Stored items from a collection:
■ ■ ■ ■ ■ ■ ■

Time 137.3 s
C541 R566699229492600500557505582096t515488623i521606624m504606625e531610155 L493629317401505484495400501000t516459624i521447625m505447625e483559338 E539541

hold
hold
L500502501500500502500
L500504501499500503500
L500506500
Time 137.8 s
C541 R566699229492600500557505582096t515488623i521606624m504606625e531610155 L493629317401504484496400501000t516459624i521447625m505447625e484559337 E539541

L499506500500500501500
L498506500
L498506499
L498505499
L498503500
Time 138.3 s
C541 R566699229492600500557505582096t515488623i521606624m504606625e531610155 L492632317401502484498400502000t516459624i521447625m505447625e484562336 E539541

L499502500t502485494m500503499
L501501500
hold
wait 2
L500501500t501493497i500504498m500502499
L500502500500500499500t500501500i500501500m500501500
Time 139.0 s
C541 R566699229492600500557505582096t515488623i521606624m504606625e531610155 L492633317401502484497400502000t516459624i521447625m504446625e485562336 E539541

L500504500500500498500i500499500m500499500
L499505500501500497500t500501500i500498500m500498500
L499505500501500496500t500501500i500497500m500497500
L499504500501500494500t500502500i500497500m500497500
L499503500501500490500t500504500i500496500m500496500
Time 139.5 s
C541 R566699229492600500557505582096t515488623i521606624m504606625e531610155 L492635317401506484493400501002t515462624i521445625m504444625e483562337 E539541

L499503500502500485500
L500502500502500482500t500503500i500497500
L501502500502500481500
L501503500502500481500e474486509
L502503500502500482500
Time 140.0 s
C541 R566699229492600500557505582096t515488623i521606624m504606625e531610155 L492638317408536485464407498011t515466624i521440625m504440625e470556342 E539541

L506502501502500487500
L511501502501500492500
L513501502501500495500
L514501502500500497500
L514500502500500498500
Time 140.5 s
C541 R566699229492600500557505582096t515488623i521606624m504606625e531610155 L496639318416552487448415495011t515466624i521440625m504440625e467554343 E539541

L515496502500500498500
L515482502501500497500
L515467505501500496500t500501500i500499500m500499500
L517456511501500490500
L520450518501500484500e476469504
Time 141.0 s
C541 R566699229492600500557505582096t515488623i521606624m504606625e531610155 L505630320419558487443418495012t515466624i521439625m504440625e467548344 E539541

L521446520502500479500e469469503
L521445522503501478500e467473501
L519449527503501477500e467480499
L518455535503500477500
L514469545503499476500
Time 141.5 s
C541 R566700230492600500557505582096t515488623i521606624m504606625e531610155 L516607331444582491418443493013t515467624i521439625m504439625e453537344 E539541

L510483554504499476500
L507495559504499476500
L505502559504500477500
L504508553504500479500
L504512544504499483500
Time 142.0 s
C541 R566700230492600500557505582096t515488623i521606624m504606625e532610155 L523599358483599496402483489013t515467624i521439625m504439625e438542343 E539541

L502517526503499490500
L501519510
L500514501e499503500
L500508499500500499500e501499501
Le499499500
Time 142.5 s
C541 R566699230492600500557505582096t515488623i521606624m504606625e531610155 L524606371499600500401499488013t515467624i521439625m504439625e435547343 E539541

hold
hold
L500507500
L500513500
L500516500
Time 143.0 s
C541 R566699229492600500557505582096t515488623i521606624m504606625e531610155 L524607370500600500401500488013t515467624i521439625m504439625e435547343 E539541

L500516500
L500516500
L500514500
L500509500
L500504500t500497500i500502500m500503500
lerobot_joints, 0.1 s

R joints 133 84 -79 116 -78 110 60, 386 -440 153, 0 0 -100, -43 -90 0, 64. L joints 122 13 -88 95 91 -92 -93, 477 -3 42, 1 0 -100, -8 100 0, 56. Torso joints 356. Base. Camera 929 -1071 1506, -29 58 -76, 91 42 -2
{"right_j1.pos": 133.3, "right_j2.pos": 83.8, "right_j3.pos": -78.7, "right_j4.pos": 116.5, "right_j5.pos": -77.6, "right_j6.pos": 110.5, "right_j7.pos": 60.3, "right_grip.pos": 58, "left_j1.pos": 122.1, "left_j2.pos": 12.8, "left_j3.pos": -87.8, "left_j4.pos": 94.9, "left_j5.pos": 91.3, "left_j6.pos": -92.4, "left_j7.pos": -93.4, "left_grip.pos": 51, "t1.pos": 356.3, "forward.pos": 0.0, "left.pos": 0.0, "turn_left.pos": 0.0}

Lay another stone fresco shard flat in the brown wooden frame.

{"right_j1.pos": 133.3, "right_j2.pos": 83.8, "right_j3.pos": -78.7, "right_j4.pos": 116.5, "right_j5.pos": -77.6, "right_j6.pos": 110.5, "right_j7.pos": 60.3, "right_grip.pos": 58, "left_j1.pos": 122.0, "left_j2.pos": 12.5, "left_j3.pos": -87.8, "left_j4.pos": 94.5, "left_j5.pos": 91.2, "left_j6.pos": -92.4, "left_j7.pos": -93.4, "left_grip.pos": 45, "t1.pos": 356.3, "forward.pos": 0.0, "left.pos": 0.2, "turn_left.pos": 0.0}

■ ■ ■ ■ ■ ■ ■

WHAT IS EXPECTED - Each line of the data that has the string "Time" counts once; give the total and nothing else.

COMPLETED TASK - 12